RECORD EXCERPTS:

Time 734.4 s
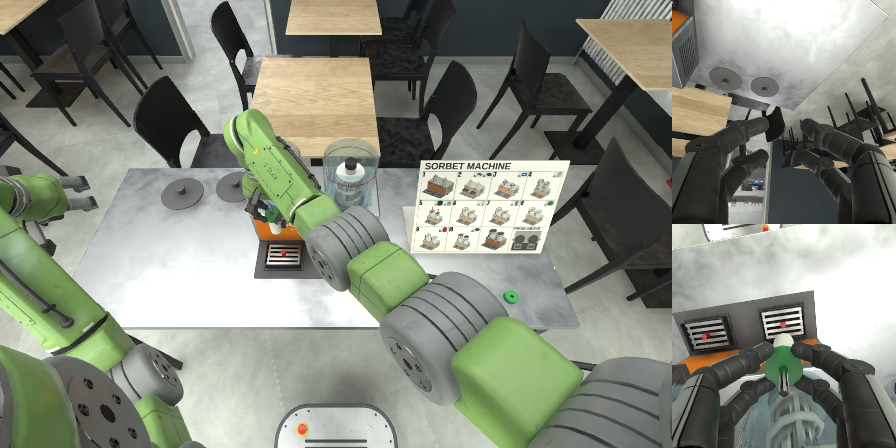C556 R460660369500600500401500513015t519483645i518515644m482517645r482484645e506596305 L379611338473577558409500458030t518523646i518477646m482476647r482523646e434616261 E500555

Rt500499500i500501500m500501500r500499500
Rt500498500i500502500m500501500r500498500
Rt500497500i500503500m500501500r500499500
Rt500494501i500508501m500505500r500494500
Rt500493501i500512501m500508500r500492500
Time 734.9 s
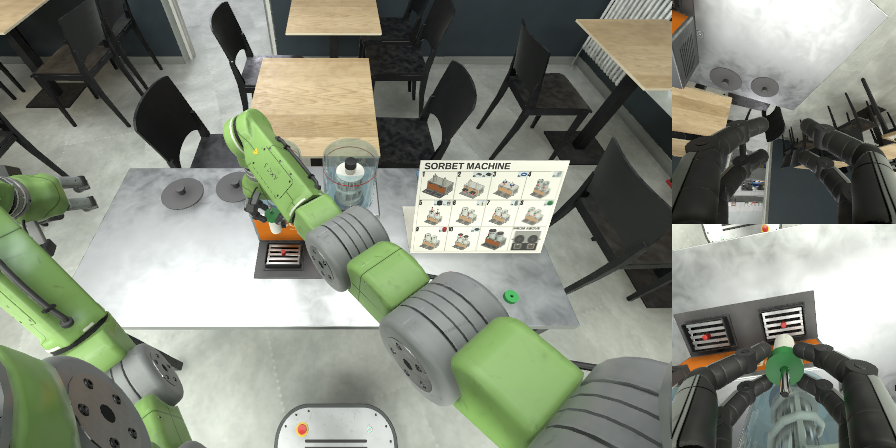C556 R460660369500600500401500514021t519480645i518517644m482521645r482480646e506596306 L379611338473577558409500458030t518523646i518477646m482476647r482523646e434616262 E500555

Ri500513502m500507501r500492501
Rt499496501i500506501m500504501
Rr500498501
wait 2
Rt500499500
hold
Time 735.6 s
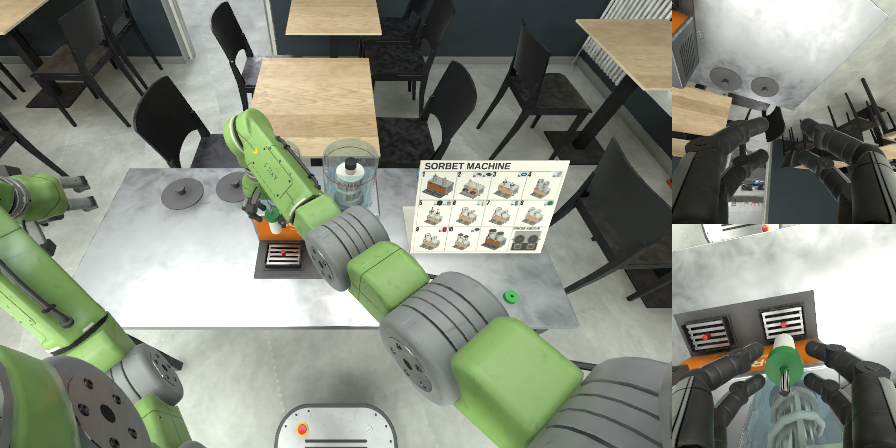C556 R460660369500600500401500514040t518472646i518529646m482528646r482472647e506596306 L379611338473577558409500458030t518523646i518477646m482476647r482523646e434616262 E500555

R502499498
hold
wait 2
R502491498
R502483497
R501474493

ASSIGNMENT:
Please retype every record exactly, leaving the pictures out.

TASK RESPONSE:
Time 734.4 s
C556 R460660369500600500401500513015t519483645i518515644m482517645r482484645e506596305 L379611338473577558409500458030t518523646i518477646m482476647r482523646e434616261 E500555

Rt500499500i500501500m500501500r500499500
Rt500498500i500502500m500501500r500498500
Rt500497500i500503500m500501500r500499500
Rt500494501i500508501m500505500r500494500
Rt500493501i500512501m500508500r500492500
Time 734.9 s
C556 R460660369500600500401500514021t519480645i518517644m482521645r482480646e506596306 L379611338473577558409500458030t518523646i518477646m482476647r482523646e434616262 E500555

Ri500513502m500507501r500492501
Rt499496501i500506501m500504501
Rr500498501
wait 2
Rt500499500
hold
Time 735.6 s
C556 R460660369500600500401500514040t518472646i518529646m482528646r482472647e506596306 L379611338473577558409500458030t518523646i518477646m482476647r482523646e434616262 E500555

R502499498
hold
wait 2
R502491498
R502483497
R501474493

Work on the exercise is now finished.